Returning USF QBs eager for competition ahead
TAMPA -- After last season ended for USF football, quarterback Matt Floyd added a tattoo on his left forearm, symbolic of both his strong faith and the challenge he faces this fall.
"CHASE LIONS," it reads in bold letters, then the Bible chapter and verse -- 2nd Samuel 23:20-21 -- detailing the story of Benaiah, whose great exploits now serve as daily inspiration for the USF sophomore, one of four passers competing for USF's starting job.
"Who chases a lion into a pit, and on a snowy day? It's crazy the things that Benaiah did, and the bravery he had helped him become King David's main bodyguard," said Floyd, active in USF's chapter of Athletes in Action. "The steps he took and his faith in God in the situations he was in led him to the ultimate goal he wanted to get. For me, it's just to do the same."
As the Bulls open fall camp with their first practice this morning, another returning QB, senior Bobby Eveld, is eager to continue the amicable competition he had with Floyd this spring, with two newcomers -- Penn State transfer Steven Bench and true freshman Mike White -- also in the mix for practice snaps and the starting job.
Eveld, like other QBs, has been active in leading summer voluntary workouts with other Bulls players, working to get the team on the same page and familiar with the offense they'll be running this fall.
"My first goal is to be the best teammate I can be," said Eveld, who has started one game in each of the last three seasons, filling in for the now-graduated B.J. Daniels. "I want to come out and show the guys I'm willing to work for them, and I want a very positive season, not just for me but the whole team."

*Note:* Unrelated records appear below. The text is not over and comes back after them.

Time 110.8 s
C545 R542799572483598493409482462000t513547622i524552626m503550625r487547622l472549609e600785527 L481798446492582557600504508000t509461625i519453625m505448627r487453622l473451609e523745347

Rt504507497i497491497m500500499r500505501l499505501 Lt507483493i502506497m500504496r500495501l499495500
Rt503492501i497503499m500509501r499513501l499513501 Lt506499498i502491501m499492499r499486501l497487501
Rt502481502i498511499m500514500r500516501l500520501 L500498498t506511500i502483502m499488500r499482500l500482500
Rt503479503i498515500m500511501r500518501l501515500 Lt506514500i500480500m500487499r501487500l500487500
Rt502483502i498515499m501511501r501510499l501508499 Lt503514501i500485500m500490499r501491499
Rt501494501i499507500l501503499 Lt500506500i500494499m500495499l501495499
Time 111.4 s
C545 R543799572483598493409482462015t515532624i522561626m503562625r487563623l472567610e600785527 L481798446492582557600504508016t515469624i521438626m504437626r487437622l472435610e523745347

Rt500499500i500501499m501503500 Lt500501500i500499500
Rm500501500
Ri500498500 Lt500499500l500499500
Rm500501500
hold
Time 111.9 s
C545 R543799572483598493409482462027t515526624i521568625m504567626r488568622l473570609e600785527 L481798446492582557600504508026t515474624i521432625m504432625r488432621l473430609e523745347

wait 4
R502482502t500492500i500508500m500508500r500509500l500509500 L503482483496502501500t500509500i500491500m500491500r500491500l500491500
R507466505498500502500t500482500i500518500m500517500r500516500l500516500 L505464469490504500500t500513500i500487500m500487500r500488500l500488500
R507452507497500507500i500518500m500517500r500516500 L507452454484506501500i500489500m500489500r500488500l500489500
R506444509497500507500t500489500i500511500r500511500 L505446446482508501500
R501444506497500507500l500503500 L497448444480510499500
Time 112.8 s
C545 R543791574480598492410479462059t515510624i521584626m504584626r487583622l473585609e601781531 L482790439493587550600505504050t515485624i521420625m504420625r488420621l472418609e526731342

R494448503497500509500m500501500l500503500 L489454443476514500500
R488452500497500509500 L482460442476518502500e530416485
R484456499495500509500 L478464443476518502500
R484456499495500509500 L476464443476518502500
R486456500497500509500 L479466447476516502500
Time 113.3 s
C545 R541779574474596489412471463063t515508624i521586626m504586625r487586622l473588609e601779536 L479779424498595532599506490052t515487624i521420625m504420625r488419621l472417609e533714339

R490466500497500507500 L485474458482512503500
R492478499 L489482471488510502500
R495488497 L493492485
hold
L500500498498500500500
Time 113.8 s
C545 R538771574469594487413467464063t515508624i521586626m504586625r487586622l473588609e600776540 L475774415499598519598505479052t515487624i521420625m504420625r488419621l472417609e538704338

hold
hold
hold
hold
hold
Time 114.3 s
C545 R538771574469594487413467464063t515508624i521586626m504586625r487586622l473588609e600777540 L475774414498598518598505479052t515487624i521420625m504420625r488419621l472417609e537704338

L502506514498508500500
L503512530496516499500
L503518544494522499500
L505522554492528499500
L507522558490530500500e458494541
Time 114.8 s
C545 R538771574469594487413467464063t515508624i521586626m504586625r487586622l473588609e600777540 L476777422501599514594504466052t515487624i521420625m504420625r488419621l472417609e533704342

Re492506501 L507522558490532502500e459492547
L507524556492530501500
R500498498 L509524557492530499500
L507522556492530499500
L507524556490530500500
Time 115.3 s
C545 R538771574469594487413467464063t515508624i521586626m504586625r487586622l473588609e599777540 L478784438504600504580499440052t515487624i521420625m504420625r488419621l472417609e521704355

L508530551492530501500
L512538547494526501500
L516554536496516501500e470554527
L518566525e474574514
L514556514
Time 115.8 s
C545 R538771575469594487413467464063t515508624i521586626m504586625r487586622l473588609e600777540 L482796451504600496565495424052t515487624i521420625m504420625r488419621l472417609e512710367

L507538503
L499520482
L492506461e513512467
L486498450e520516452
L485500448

USF coach Willie Taggart has a close, wide-open QB race ahead in the next month before the team's opener against McNeese State. It's close enough he won't say who came out of spring ahead between Eveld and Floyd -- the latter threw for two touchdowns in the spring game, but also had lingering issues with fumbled snaps.
"It's close. Both of them bring different things to the game," Taggart said Sunday. "We told them it won't be decided until training camp. We're going to give these other guys opportunities to compete. I do think we'll get ourselves the best quarterback for our football team. I want to see someone separate themselves. To me, that's what big-time college football is about. I'm excited."
Floyd's summer included a weeklong Christian "Ultimate Training" camp in Fort Collins, Colo., where he strengthened himself physically, mentally and spiritually at a gathering of college athletes.
"It was a fantastic camp. I learned a lot of tools I didn't know -- I thought was pushing my body to the limit, at that camp I learned I can push even harder," he said. "I also learned things to be more of a leader, to step out more and be more of a spiritual leader, a vocal leader and a leader by example on the team."
By team policy, Bench and White won't speak to the media before the season starts -- Taggart won't allow true freshmen to speak to reporters until after the season, nor transfers until after the first game. But with USF as the only team out of 10 in the American Athletic Conference not returning its starting quarterback, it will be a key position both before and during the season ahead.
"I don't look at the competition as a negative thing, by any means," said Eveld, whose brother Tommy, a redshirt walk-on, is also a Bulls quarterback. "I'm pretty good friends with Matt ... I have a good relationship with all the quarterbacks. ... I think our team is very welcoming, which is nice for the newcomers. It should be exciting to see how everything works out."